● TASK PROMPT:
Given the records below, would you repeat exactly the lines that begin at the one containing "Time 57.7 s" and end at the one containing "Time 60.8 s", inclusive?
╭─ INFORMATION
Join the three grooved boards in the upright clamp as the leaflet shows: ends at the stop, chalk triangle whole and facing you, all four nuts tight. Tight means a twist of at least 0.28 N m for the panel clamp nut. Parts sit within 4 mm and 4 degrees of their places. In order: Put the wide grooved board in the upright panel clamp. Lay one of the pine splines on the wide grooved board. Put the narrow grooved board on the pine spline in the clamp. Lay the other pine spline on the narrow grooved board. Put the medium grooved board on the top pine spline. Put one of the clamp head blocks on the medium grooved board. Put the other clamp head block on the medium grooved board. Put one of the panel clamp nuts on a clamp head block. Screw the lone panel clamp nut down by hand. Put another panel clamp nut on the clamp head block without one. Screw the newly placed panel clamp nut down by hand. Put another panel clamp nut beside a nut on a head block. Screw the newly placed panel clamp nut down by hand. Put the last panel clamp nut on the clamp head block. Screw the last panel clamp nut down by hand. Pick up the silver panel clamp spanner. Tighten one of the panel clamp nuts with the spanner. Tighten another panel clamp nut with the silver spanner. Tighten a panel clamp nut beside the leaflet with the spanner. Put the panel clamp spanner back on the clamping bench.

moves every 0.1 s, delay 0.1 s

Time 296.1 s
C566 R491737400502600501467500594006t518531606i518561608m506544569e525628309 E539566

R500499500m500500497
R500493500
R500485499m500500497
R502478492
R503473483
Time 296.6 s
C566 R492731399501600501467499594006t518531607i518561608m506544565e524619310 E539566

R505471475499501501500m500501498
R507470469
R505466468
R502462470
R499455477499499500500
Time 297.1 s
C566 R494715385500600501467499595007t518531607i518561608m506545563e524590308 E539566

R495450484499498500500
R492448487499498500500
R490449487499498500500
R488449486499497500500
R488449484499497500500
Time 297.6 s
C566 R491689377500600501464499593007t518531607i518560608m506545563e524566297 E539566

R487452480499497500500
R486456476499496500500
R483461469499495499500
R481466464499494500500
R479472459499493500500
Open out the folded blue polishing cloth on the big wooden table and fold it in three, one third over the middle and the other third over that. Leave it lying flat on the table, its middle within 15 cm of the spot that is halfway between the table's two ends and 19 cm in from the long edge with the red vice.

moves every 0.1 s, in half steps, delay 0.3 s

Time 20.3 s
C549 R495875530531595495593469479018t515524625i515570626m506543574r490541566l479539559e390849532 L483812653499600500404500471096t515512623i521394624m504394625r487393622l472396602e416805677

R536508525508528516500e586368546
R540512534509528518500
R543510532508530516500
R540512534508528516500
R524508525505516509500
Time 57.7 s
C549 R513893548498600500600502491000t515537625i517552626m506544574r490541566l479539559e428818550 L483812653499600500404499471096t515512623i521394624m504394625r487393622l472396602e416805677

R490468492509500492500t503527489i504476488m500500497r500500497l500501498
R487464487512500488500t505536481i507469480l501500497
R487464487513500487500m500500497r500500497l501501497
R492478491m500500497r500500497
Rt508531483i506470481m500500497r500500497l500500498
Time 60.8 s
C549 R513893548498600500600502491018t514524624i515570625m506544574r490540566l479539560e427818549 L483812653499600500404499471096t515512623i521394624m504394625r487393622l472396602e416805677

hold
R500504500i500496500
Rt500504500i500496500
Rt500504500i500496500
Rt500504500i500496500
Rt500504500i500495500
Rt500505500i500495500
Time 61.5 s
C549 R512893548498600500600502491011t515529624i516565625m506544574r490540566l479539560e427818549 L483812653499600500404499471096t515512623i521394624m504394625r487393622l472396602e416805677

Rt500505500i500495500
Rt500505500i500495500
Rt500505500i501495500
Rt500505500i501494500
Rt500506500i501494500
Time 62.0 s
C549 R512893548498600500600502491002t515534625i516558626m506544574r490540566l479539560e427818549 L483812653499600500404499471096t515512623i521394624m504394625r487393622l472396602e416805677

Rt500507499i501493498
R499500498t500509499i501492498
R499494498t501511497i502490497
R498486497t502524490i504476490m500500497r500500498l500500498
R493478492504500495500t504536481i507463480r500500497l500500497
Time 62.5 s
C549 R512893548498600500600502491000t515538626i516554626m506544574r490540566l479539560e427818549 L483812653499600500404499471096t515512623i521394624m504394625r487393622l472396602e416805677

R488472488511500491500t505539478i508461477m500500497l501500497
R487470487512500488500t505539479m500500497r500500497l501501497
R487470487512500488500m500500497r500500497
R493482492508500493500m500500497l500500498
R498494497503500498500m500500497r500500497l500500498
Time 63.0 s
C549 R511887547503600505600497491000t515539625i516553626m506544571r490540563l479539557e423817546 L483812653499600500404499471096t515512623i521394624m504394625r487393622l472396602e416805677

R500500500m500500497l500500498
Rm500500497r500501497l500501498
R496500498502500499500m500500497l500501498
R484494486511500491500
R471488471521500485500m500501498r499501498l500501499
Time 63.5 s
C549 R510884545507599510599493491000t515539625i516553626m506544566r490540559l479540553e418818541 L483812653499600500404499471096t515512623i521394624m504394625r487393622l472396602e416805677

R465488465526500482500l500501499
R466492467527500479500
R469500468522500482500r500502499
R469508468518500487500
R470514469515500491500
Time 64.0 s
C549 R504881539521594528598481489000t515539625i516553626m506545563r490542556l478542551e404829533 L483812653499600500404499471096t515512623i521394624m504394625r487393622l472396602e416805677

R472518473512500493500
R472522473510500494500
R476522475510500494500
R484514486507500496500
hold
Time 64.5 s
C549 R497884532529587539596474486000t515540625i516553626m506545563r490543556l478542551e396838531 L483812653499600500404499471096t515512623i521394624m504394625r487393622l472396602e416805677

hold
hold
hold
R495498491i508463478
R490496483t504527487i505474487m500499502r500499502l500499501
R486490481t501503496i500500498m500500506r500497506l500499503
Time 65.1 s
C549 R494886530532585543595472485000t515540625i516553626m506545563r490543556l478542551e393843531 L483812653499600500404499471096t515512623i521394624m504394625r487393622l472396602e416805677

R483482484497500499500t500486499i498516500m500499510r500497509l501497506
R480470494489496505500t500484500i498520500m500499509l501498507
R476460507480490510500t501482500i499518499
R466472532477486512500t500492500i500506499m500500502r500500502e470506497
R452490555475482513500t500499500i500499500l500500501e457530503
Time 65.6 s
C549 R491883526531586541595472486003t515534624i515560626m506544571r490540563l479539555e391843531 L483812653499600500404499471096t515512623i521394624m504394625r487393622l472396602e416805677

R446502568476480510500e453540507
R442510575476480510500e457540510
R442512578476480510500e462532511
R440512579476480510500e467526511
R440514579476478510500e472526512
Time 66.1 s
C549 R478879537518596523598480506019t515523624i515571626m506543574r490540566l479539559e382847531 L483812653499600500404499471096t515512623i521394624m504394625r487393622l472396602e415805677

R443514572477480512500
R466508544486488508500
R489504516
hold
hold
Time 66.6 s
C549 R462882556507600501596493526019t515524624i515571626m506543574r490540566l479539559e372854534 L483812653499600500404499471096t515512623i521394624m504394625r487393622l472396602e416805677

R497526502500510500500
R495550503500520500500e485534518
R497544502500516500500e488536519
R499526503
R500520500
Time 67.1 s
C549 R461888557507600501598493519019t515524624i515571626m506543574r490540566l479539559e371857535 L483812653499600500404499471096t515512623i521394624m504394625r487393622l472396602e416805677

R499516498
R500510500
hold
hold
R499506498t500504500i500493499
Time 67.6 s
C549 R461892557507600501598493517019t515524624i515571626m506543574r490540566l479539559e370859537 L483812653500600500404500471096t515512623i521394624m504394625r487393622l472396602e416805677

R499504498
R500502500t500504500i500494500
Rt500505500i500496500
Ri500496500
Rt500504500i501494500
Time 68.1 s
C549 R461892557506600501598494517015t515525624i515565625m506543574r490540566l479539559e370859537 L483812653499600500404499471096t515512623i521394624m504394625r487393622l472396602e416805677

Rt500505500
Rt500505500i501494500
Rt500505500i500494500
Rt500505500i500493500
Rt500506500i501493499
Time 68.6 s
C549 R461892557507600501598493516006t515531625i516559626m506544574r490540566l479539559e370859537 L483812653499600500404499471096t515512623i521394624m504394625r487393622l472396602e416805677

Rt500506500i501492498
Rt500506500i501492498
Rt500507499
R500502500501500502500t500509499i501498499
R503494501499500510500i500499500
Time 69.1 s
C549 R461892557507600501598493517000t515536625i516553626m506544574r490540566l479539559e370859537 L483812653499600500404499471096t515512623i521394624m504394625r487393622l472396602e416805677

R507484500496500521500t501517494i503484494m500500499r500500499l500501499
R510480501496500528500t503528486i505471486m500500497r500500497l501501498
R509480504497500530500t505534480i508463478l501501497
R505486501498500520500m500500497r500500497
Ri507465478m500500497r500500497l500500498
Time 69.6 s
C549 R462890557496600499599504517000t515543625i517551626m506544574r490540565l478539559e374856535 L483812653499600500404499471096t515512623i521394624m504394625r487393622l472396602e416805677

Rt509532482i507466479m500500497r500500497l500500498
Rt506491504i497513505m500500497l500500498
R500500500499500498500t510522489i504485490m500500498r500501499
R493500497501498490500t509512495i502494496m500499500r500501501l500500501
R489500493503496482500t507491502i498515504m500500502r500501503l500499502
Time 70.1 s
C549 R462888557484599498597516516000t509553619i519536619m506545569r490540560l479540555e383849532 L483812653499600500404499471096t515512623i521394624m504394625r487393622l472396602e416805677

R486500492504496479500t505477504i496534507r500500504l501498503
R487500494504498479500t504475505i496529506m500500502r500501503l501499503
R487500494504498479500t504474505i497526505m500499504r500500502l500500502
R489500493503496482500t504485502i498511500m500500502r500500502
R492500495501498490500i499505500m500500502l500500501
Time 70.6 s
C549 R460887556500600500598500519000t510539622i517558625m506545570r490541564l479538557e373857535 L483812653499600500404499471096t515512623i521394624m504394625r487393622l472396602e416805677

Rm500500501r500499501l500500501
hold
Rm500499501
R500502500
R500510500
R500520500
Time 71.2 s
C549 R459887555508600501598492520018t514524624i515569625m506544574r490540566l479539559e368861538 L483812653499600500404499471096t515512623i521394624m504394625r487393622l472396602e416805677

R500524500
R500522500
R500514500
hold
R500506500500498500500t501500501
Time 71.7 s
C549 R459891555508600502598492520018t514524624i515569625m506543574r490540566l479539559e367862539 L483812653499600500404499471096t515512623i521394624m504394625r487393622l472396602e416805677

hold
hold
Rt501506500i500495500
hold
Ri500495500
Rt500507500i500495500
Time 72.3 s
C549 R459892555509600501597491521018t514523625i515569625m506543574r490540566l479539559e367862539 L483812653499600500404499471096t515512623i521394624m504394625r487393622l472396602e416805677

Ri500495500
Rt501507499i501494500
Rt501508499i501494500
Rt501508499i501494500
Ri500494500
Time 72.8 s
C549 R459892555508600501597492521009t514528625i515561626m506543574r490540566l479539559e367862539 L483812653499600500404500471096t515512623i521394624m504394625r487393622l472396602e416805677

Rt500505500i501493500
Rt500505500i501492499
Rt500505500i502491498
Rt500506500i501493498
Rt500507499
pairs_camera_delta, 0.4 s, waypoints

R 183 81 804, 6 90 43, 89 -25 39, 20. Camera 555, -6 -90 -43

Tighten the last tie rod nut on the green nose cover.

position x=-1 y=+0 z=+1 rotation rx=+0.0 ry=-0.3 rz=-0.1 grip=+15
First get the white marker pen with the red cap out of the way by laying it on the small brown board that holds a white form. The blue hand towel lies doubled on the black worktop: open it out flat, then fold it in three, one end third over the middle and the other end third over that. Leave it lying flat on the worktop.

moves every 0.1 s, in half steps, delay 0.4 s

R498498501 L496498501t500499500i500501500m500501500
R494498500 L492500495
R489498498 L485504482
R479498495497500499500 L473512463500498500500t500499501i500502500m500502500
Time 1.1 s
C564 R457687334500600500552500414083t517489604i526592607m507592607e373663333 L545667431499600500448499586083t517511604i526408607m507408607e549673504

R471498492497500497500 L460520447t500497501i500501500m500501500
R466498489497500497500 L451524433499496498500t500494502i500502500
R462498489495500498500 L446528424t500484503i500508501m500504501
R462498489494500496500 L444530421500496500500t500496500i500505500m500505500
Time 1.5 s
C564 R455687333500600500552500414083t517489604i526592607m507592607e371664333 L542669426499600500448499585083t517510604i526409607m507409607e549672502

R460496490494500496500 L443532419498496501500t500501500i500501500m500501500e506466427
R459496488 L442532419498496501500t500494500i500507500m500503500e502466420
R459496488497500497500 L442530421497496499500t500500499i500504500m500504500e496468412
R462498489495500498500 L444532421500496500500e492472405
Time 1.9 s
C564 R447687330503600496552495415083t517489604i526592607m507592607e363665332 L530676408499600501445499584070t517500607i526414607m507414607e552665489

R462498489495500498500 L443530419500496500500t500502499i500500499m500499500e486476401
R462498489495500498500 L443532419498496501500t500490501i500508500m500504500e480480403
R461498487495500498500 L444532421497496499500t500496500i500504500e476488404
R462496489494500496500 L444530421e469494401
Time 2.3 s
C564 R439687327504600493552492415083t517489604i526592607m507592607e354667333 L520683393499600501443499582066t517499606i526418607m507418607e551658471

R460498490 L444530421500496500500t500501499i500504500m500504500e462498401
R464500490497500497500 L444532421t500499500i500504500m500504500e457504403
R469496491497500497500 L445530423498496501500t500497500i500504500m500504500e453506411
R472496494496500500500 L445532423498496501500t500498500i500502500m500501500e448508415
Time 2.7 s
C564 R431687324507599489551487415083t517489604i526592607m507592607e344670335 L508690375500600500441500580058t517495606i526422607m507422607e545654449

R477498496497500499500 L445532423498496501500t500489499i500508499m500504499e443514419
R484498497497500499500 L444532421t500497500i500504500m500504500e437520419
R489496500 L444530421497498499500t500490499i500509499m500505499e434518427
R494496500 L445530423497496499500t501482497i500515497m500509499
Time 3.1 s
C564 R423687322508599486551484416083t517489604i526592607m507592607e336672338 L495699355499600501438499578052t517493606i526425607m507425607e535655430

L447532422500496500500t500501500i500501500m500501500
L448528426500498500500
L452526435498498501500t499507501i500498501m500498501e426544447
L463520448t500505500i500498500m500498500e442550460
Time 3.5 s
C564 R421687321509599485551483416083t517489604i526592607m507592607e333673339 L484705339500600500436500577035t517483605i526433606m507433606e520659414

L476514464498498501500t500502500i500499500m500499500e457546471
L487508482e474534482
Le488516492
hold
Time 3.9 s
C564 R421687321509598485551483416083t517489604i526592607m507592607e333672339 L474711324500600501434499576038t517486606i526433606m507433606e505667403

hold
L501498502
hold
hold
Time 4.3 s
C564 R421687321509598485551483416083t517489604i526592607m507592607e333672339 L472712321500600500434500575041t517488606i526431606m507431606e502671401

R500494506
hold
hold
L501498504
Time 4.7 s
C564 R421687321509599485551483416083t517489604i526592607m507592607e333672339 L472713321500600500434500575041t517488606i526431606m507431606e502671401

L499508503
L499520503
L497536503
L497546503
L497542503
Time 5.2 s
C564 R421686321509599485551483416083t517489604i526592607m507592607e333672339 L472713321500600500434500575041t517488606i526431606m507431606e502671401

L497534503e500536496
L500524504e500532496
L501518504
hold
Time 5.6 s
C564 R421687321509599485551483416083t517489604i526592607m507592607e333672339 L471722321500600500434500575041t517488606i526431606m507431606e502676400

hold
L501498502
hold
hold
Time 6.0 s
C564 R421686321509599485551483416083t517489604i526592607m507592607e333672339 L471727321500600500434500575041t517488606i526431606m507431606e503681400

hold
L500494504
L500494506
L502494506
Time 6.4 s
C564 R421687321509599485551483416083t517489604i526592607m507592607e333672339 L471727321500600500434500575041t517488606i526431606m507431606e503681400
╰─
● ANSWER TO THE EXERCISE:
Time 57.7 s
C549 R513893548498600500600502491000t515537625i517552626m506544574r490541566l479539559e428818550 L483812653499600500404499471096t515512623i521394624m504394625r487393622l472396602e416805677

R490468492509500492500t503527489i504476488m500500497r500500497l500501498
R487464487512500488500t505536481i507469480l501500497
R487464487513500487500m500500497r500500497l501501497
R492478491m500500497r500500497
Rt508531483i506470481m500500497r500500497l500500498
Time 60.8 s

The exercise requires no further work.